The headline punches me in the gut.
BEAUTY AND THE BEAST: Librarian's "Weird Attraction" to Orc Helper Raises Eyebrows
Lacy goes rigid against me. "What is it?"
I can't speak. Can't move. Just stare at the words crawling across the screen like insects.
While some applaud the cultural exchange program, others question whether romantic entanglements between speciescross a line. Yesterday's cozy photos of Ellis and her orc volunteer sparked heated debate. "It's unnatural," commented one concerned citizen. "What's next, legitimizing these relationships in our schools?"
The article includes photos. Me reading to the kids. Lacy's hand in mine. A zoomed-in shot of us standing close, her looking up at me with that soft expression I treasure.
Now it looks tainted. Wrong. Like evidence in some case I didn't know was being built.
"Let me see." Lacy takes the phone. Her face drains of color as she reads. "Oh god."
"It's fine." My voice sounds hollow even to my own ears. "Just a blogger. People with nothing better to do."

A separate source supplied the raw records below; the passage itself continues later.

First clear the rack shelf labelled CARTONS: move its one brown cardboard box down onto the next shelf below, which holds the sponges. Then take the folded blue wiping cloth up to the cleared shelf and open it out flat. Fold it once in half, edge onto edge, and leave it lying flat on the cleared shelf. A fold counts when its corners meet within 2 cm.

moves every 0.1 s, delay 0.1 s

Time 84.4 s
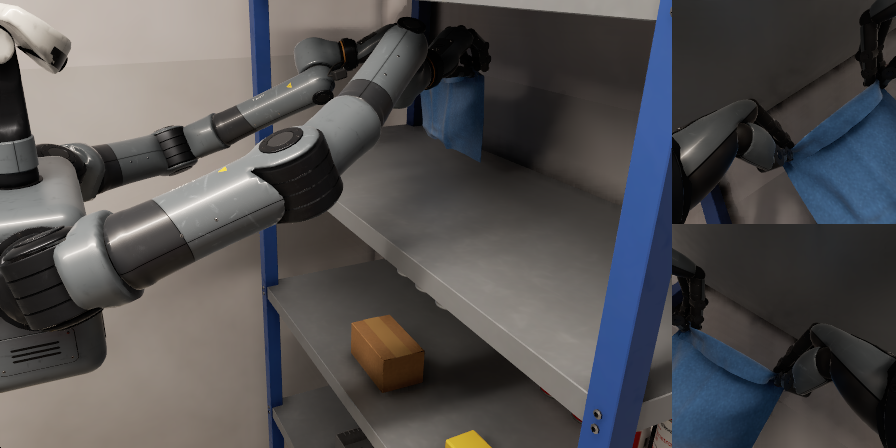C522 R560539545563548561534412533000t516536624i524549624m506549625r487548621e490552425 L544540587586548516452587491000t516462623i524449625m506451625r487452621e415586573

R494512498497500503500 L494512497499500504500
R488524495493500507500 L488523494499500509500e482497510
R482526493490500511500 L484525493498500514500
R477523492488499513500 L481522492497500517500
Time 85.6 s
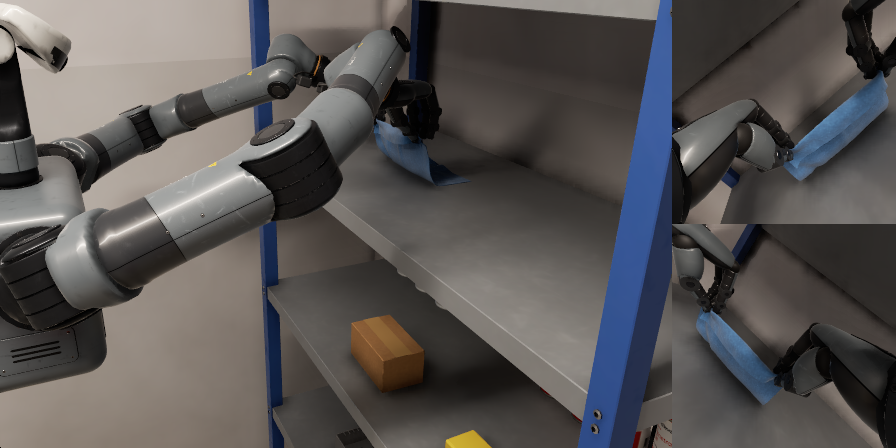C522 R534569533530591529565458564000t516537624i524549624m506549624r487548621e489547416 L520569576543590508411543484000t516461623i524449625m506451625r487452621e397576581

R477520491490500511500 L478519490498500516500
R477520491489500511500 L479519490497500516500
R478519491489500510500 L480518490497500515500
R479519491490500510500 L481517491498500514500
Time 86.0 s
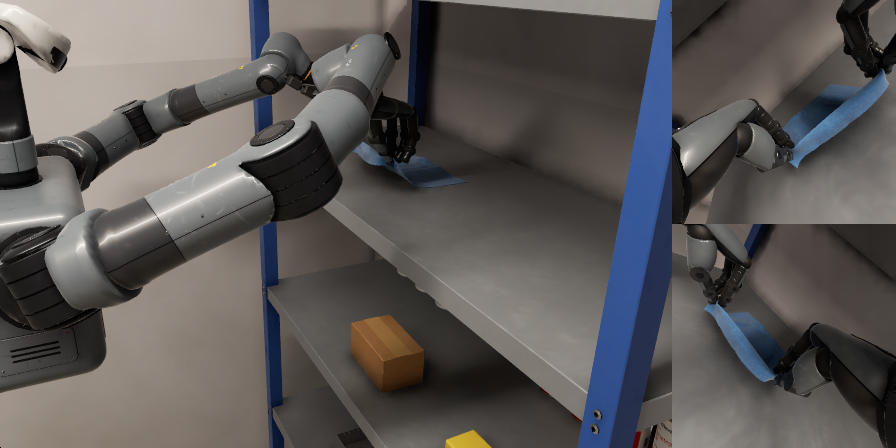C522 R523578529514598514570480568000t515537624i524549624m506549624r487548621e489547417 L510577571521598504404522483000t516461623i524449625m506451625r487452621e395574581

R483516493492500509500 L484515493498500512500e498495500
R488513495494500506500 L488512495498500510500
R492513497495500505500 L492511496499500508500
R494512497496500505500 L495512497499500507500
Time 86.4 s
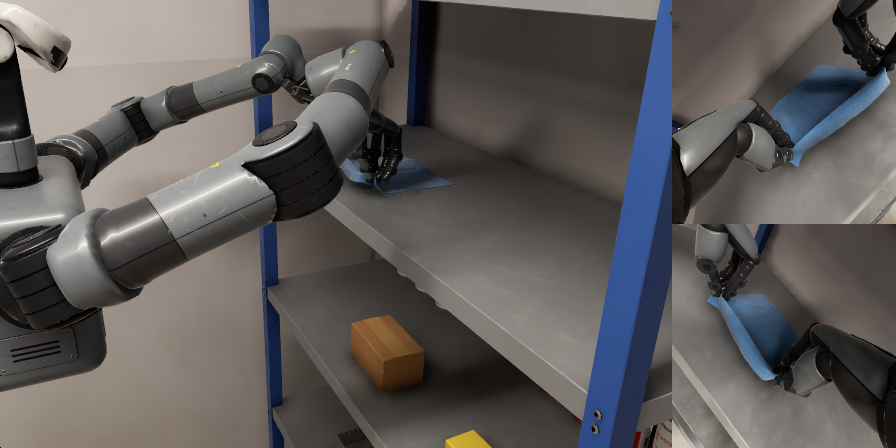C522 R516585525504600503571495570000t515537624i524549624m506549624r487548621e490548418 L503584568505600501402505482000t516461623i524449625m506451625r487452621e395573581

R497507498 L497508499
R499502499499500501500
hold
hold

"Stone." She scrolls down. "There are comments. Hundreds of them."
I don't want to look. Can't stop myself. The words blur together, vicious and clinical at once.
Gross. Keep that stuff private at least.
I don't care what consenting adults do but do we really need to celebrate this?
My tax dollars funded a program so she could find a boyfriend? Unbelievable.
Orcs are fine but this is taking integration too far. There are boundaries.
My stomach churns. I set the phone down carefully, afraid I'll crush it otherwise. "I should go. Get ready for the review."
"Stone, wait." Lacy grabs my arm. "Don't let this get in your head. It's garbage. Hateful garbage from people who don't even know us."
"They know enough." The words taste bitter. "They see an orc and a human. That's all it takes."
"That's not all we are."
"To them it is." I pull away gently. "I need to shower. Clear my head before the meeting."
In the bathroom, I peer at my reflection. Green skin. Scars mapping my jaw and temple. Eyes that my mother once said were kind but humans see as threatening. I've spent years trying to be unthreatening. Gentle. Useful. Invisible when it mattered.
But love makes you visible. And visibility makes you a target.
The water scalds my shoulders. I stand under the spray until Lacy knocks.
"Tess called," she says through the door. "She's handling it. Putting out a statement."
Tess. Lacy's PR friend who still views me with polite skepticism. Of course she's jumping in. This affects Lacy's business. Her reputation. Everything she's worked for.
I killed that with one public display of affection.
Tess arrives thirty minutes later,laptop under one arm, phone already pressed to her ear. She's compact and sharp, dark hair pulled back severe, blazer crisp despite the early hour.
"No, I'm not commenting on speculation," she says into the phone. "The partnership between Ellis Books and the cultural exchange program is professional and community focused. That's the story."
She hangs up. Looks at me. "You're trending locally. Congratulations."
"Tess." Lacy's voice carries warning.